Cugnots erster Lastwagen hatte Holzräder
mit Eisenreifen, genau, wie Pferdefuhrwerke auch. Man kann sich
ohne große Phantasie den Lärm vorstellen, den sie beim Fahren
auf gepflasterten Straßen erzeugen. Dazu kommen die starken Erschütterungen,
die von der Straße auf das Fahrzeug und damit auch auf den Fahrer,
die Last bzw. die Fahrgäste übertragen werden, aber auch die
Erschütterungen, die das Fahrzeug an die Umgebung abgibt.

Die nächste Stufe ist der Vollgummi-Reifen,
der fest auf ein Eisenrad aufvulkanisiert ist. "Vollgummi" ist eigentlich
nicht der richtige Ausdruck, der Reifen enthält im Innern eine drucklose
Luftkammer, kann also in Grenzen einfedern. Die korrekte Bezeichnung ist
"Elastik-Reifen". Solche Reifen sind
außerordentlich haltbar, sie reduzieren Lärm und Erschütterungen
erheblich.
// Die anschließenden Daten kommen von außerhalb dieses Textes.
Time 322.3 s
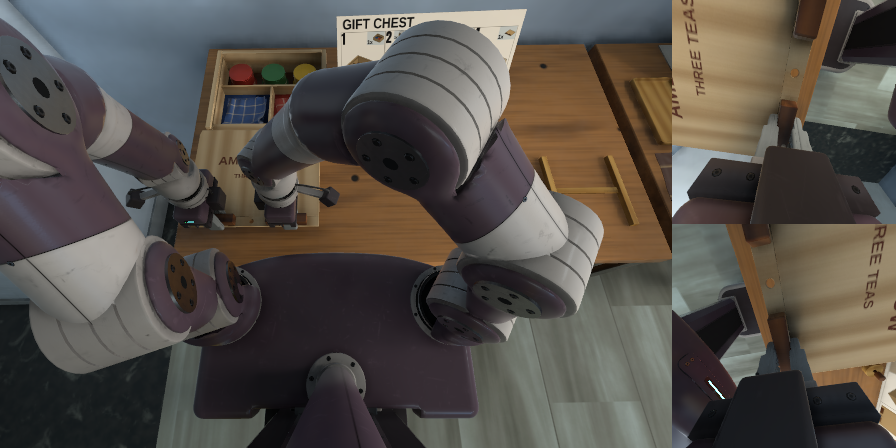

Aber - so zuverlässig wie die Werbepostkarte mit dem Büssing
Typ III unten suggeriert, ist die Bereifung doch nicht. Bei Geschwindigkeiten
über 40 km/h löst sich die Vulkanisierung, der Reifen reißt
in Stücken von der Felge ab.
Der Luftreifen
- in der Terminologie der damaligen Zeit "Pneumatik-Reifen"
oder schlicht "Pneumatik" genannt, ist zwar schon längst erfunden,
und zwar gleich zweimal - einmal 1845 durch den Briten Thomson, dann noch
einmal 1888 durch den irischen Arzt Dr. Dunlop. Aber die damals üblichen
schmalen Niederdruck-Luftreifen halten dem Gewicht von LKWs oder Bussen
nicht stand.
1906 beginnt Büssing zusammen
mit der Firma Continental in Hannover, einen Luftreifen
für Schwerfahrzeuge zu entwickeln. Sie werden zunächst
an Bussen erprobt, weil sie hier wegen des Komforts für die Fahrgäste
am ehesten benötigt werden.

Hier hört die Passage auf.